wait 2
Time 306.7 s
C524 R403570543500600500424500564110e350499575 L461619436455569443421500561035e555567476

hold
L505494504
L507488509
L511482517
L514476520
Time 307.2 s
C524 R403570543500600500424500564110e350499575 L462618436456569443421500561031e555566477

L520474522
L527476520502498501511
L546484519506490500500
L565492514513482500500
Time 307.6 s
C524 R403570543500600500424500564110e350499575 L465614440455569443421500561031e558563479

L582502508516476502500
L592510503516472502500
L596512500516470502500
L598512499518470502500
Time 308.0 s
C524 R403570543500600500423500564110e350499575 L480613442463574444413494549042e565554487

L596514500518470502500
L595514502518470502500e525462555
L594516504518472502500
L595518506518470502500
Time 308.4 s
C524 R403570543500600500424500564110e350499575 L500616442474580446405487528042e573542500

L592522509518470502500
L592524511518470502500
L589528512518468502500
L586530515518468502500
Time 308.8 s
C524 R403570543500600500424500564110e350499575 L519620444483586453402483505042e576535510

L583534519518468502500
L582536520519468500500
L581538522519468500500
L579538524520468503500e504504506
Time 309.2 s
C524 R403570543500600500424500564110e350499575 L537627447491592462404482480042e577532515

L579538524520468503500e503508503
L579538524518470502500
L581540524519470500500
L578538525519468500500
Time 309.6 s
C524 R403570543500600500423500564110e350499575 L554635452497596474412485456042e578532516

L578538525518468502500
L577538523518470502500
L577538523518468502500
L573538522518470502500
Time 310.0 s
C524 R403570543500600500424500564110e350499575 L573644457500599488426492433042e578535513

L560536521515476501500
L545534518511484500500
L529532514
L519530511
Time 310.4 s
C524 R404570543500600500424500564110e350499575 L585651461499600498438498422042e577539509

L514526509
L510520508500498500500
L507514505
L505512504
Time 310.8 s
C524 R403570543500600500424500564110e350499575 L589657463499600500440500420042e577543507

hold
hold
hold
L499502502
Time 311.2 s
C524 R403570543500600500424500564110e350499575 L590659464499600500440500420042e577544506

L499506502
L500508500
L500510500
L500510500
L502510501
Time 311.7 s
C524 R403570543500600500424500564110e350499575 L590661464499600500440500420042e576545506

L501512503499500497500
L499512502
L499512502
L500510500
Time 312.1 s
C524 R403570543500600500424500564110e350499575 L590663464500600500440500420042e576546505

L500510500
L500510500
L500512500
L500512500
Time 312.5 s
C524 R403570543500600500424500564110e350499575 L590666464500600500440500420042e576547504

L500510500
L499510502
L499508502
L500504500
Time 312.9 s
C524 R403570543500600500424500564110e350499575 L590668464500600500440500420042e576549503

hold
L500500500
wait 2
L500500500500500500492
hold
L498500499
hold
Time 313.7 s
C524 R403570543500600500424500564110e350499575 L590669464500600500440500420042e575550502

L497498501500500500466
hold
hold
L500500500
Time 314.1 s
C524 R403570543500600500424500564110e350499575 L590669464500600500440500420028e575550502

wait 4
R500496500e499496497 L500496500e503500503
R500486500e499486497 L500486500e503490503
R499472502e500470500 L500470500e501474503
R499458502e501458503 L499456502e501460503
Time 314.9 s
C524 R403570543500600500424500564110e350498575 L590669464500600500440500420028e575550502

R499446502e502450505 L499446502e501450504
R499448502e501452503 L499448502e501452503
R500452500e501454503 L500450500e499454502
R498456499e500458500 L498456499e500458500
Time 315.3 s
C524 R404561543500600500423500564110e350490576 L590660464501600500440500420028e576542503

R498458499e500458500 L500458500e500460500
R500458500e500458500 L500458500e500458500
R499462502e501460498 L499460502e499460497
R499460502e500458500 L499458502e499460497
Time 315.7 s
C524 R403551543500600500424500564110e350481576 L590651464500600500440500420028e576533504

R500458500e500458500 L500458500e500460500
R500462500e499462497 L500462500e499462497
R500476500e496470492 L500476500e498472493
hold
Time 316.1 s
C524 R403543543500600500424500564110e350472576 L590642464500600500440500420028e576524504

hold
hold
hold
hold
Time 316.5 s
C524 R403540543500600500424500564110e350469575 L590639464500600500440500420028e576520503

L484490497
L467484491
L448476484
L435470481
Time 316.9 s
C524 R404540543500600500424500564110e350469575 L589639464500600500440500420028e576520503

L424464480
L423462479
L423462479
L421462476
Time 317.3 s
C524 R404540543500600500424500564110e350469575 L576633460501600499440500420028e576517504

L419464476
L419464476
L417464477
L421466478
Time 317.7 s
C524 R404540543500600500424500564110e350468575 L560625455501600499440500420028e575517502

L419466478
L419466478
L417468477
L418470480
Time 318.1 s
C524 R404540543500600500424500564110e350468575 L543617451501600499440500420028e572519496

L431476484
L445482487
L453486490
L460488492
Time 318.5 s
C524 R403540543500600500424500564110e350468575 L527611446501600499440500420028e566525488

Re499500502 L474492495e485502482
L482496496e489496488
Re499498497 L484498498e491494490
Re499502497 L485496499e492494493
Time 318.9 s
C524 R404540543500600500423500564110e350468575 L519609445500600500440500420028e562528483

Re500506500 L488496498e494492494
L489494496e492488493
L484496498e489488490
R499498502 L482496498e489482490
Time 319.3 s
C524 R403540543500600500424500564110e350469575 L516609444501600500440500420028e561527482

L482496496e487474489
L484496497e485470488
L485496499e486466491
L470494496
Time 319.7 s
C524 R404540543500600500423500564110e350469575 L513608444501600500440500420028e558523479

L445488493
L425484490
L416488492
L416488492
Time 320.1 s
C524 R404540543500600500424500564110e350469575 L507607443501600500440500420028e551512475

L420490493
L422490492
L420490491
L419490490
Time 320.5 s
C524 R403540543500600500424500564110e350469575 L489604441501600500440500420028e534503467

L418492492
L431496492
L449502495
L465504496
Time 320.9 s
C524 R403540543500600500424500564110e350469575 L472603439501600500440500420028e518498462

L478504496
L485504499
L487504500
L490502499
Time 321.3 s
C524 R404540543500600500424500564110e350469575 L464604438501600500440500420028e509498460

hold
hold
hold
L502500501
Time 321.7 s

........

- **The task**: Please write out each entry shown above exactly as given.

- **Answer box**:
wait 2
Time 306.7 s
C524 R403570543500600500424500564110e350499575 L461619436455569443421500561035e555567476

hold
L505494504
L507488509
L511482517
L514476520
Time 307.2 s
C524 R403570543500600500424500564110e350499575 L462618436456569443421500561031e555566477

L520474522
L527476520502498501511
L546484519506490500500
L565492514513482500500
Time 307.6 s
C524 R403570543500600500424500564110e350499575 L465614440455569443421500561031e558563479

L582502508516476502500
L592510503516472502500
L596512500516470502500
L598512499518470502500
Time 308.0 s
C524 R403570543500600500423500564110e350499575 L480613442463574444413494549042e565554487

L596514500518470502500
L595514502518470502500e525462555
L594516504518472502500
L595518506518470502500
Time 308.4 s
C524 R403570543500600500424500564110e350499575 L500616442474580446405487528042e573542500

L592522509518470502500
L592524511518470502500
L589528512518468502500
L586530515518468502500
Time 308.8 s
C524 R403570543500600500424500564110e350499575 L519620444483586453402483505042e576535510

L583534519518468502500
L582536520519468500500
L581538522519468500500
L579538524520468503500e504504506
Time 309.2 s
C524 R403570543500600500424500564110e350499575 L537627447491592462404482480042e577532515

L579538524520468503500e503508503
L579538524518470502500
L581540524519470500500
L578538525519468500500
Time 309.6 s
C524 R403570543500600500423500564110e350499575 L554635452497596474412485456042e578532516

L578538525518468502500
L577538523518470502500
L577538523518468502500
L573538522518470502500
Time 310.0 s
C524 R403570543500600500424500564110e350499575 L573644457500599488426492433042e578535513

L560536521515476501500
L545534518511484500500
L529532514
L519530511
Time 310.4 s
C524 R404570543500600500424500564110e350499575 L585651461499600498438498422042e577539509

L514526509
L510520508500498500500
L507514505
L505512504
Time 310.8 s
C524 R403570543500600500424500564110e350499575 L589657463499600500440500420042e577543507

hold
hold
hold
L499502502
Time 311.2 s
C524 R403570543500600500424500564110e350499575 L590659464499600500440500420042e577544506

L499506502
L500508500
L500510500
L500510500
L502510501
Time 311.7 s
C524 R403570543500600500424500564110e350499575 L590661464499600500440500420042e576545506

L501512503499500497500
L499512502
L499512502
L500510500
Time 312.1 s
C524 R403570543500600500424500564110e350499575 L590663464500600500440500420042e576546505

L500510500
L500510500
L500512500
L500512500
Time 312.5 s
C524 R403570543500600500424500564110e350499575 L590666464500600500440500420042e576547504

L500510500
L499510502
L499508502
L500504500
Time 312.9 s
C524 R403570543500600500424500564110e350499575 L590668464500600500440500420042e576549503

hold
L500500500
wait 2
L500500500500500500492
hold
L498500499
hold
Time 313.7 s
C524 R403570543500600500424500564110e350499575 L590669464500600500440500420042e575550502

L497498501500500500466
hold
hold
L500500500
Time 314.1 s
C524 R403570543500600500424500564110e350499575 L590669464500600500440500420028e575550502

wait 4
R500496500e499496497 L500496500e503500503
R500486500e499486497 L500486500e503490503
R499472502e500470500 L500470500e501474503
R499458502e501458503 L499456502e501460503
Time 314.9 s
C524 R403570543500600500424500564110e350498575 L590669464500600500440500420028e575550502

R499446502e502450505 L499446502e501450504
R499448502e501452503 L499448502e501452503
R500452500e501454503 L500450500e499454502
R498456499e500458500 L498456499e500458500
Time 315.3 s
C524 R404561543500600500423500564110e350490576 L590660464501600500440500420028e576542503

R498458499e500458500 L500458500e500460500
R500458500e500458500 L500458500e500458500
R499462502e501460498 L499460502e499460497
R499460502e500458500 L499458502e499460497
Time 315.7 s
C524 R403551543500600500424500564110e350481576 L590651464500600500440500420028e576533504

R500458500e500458500 L500458500e500460500
R500462500e499462497 L500462500e499462497
R500476500e496470492 L500476500e498472493
hold
Time 316.1 s
C524 R403543543500600500424500564110e350472576 L590642464500600500440500420028e576524504

hold
hold
hold
hold
Time 316.5 s
C524 R403540543500600500424500564110e350469575 L590639464500600500440500420028e576520503

L484490497
L467484491
L448476484
L435470481
Time 316.9 s
C524 R404540543500600500424500564110e350469575 L589639464500600500440500420028e576520503

L424464480
L423462479
L423462479
L421462476
Time 317.3 s
C524 R404540543500600500424500564110e350469575 L576633460501600499440500420028e576517504

L419464476
L419464476
L417464477
L421466478
Time 317.7 s
C524 R404540543500600500424500564110e350468575 L560625455501600499440500420028e575517502

L419466478
L419466478
L417468477
L418470480
Time 318.1 s
C524 R404540543500600500424500564110e350468575 L543617451501600499440500420028e572519496

L431476484
L445482487
L453486490
L460488492
Time 318.5 s
C524 R403540543500600500424500564110e350468575 L527611446501600499440500420028e566525488

Re499500502 L474492495e485502482
L482496496e489496488
Re499498497 L484498498e491494490
Re499502497 L485496499e492494493
Time 318.9 s
C524 R404540543500600500423500564110e350468575 L519609445500600500440500420028e562528483

Re500506500 L488496498e494492494
L489494496e492488493
L484496498e489488490
R499498502 L482496498e489482490
Time 319.3 s
C524 R403540543500600500424500564110e350469575 L516609444501600500440500420028e561527482

L482496496e487474489
L484496497e485470488
L485496499e486466491
L470494496
Time 319.7 s
C524 R404540543500600500423500564110e350469575 L513608444501600500440500420028e558523479

L445488493
L425484490
L416488492
L416488492
Time 320.1 s
C524 R404540543500600500424500564110e350469575 L507607443501600500440500420028e551512475

L420490493
L422490492
L420490491
L419490490
Time 320.5 s
C524 R403540543500600500424500564110e350469575 L489604441501600500440500420028e534503467

L418492492
L431496492
L449502495
L465504496
Time 320.9 s
C524 R403540543500600500424500564110e350469575 L472603439501600500440500420028e518498462

L478504496
L485504499
L487504500
L490502499
Time 321.3 s
C524 R404540543500600500424500564110e350469575 L464604438501600500440500420028e509498460

hold
hold
hold
L502500501
Time 321.7 s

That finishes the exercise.